It's hard to put a good face on the June jobs report. Unfortunately, 80,000 new jobs a month isn't even enough to keep up with population growth and new people coming into the labor market. Even if we were gaining jobs at three times that rate, we wouldn't replace the 8 million jobs lost in the Great Recession for more than six years, according to the jobs calculator developed by the Brookings Institution's Hamilton Project.
Everyone expects the next president to do something about this. But so far the candidates aren't inspiring a lot of confidence. So we're introducing "The Question Project," a series of posts dedicated to the proposition that if we as voters don't start asking both presidential candidates some tougher, more probing questions about their plans for the economy and the country, we're not going to get the solutions we need.
We were inspired in this effort by a group we just discovered, The Right Question Institute in Cambridge, Mass. Dan Rothstein and Luz Santana are exploring the role question-asking plays in helping students develop powerful critical thinking skills. Their argument is that "a question can become a sophisticated and potent tool to expand minds, inspire new ideas, and give us surprising power at moments when we might not believe we have any." Right now, their work focuses on teaching, but they believe questions are crucial in politics too. "It's essential to democracy," Rothstein points out. "You want citizens to be able to ask good questions."
You can select a candidate in a dozen different ways: by their party, looks, commercials, endorsements or just as an expression of naked self-interest. But only questions allow us to sort out what candidates think about the things that matter most to us as voters and individuals. Only questions force the candidates to justify themselves to us as custodians of the American dream.
So let's stipulate that in this fall's election, jobs will be issue number one. What questions should voters ask the candidates? We have a few modest suggestions, but be forewarned. We're leaving all questions on Bain Capital and Solyndra to the candidates and their various hangers-on -- just go at it, guys, and get it out of your system.

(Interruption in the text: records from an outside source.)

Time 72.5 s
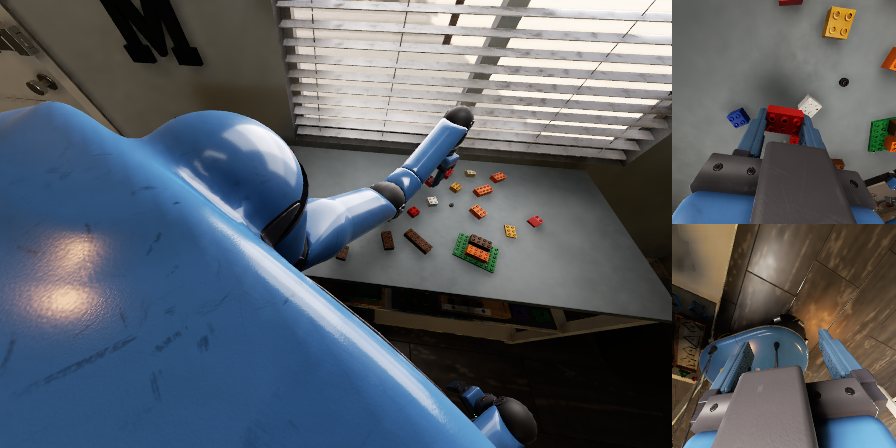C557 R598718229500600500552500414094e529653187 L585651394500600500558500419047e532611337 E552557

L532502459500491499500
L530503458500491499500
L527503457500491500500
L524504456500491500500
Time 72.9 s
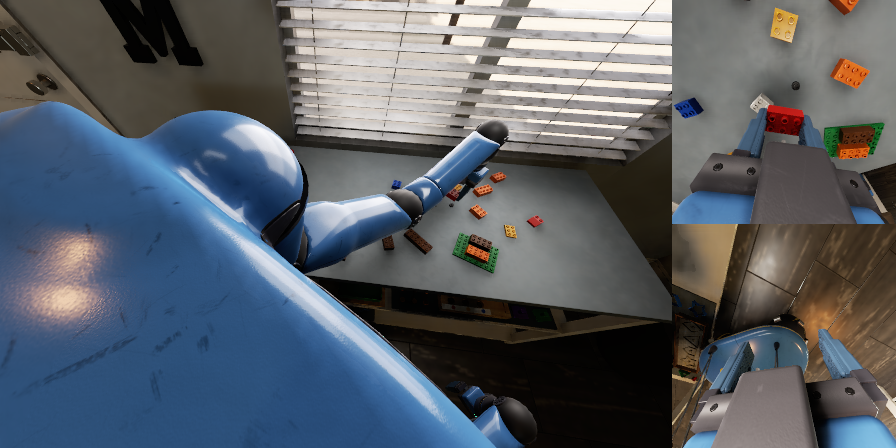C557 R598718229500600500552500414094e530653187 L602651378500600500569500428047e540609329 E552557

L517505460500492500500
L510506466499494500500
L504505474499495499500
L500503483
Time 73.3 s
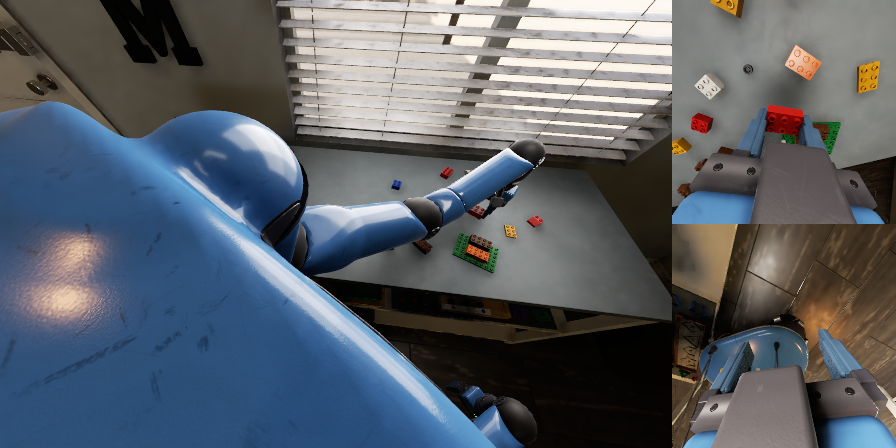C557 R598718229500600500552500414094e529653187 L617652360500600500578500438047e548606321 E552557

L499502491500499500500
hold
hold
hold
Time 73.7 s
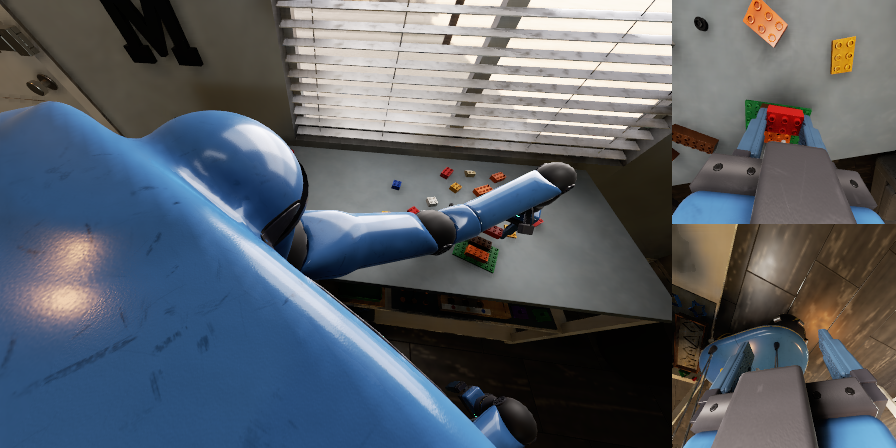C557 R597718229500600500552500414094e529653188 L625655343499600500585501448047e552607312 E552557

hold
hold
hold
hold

And we'll also be steering clear of questions about the candidates' wives, ministers, churches, childhoods, vacations, and birth certificates. Sad to say, others seem to have those amply covered. We're proposing questions that we believe really matter to most voters and where the answers will likely determine the country's future. You'll surely have your own ideas, and we encourage you to post them in the comments section.
So here goes:
- Governor Romney, cutting tax rates is a centerpiece of your economic plan. But the United States has had historically low tax rates for nearly a decade, and during that period, we lost about as many jobs as we added. Why do you think additional tax cuts will help now? Exactly how would this idea work?
- President Obama, you admit there's more work to do on jobs, and you've suggested some ideas, but nearly all of them depend on Congress going along with you -- not your strong suit over the past two years. Can you give us a list of specific ideas you think you could actually bring off, even if you're still facing tough opposition from the Republicans?
- Presidents are expected to develop extensive contingency plans to protect the country from national security threats from abroad. But what are your contingency plans to protect the U.S. economy if there's a major economic upheaval in Europe or elsewhere? If the world economy begins sliding into another recession, how will you respond?
- On jobs, digging out of the Great Recession is just the first step. Powerful, historic developments in technology and globalization means more jobs can be done by anyone, anywhere, as long as the employee has the skills. The danger used to be that lower-skilled jobs would move abroad, but now, it's jobs in engineering, accounting, product design and other skilled areas as well. This trend is accelerating and is probably unstoppable. How will you respond? What policies will you pursue to make sure we have enough good jobs here?
- The longer someone is out of work, the harder it is for them to get back into the workforce. And statistics show we've got the highest proportion of long-term unemployed people since the 1930s. A robust recovery would help, but we can't assume it will provide jobs for these people, many of whom have outdated skills. How, specifically, would you help the long-term unemployed?
- For most Americans, there are two jobs issues -- one is whether you have a job and the other is whether that job pays enough for you to live decently. Americans' incomes have stagnated over the last decade. We've listened to your ideas about creating jobs. What are your ideas for creating better-paying ones?
So, Governor Romney and President Obama, we'd like to hear your answers -- with no slogans allowed. In our view, American voters deserve at least this much. And it might be a good idea to put some questions like these to candidates for Congress and the governorships and mayoralties around the nation.
Our point is that Americans are fearful about the country's economic trajectory and deeply worried about whether there will be enough good jobs to sustain their families and their futures. Unfortunately, the electioneering we've seen so far is probably more frustrating and confusing to most voters than it is enlightening.
There's still time, though, to have a good debate about the substance. And if you have some more good questions in mind, let us know. It's time to get a honorable discussion started.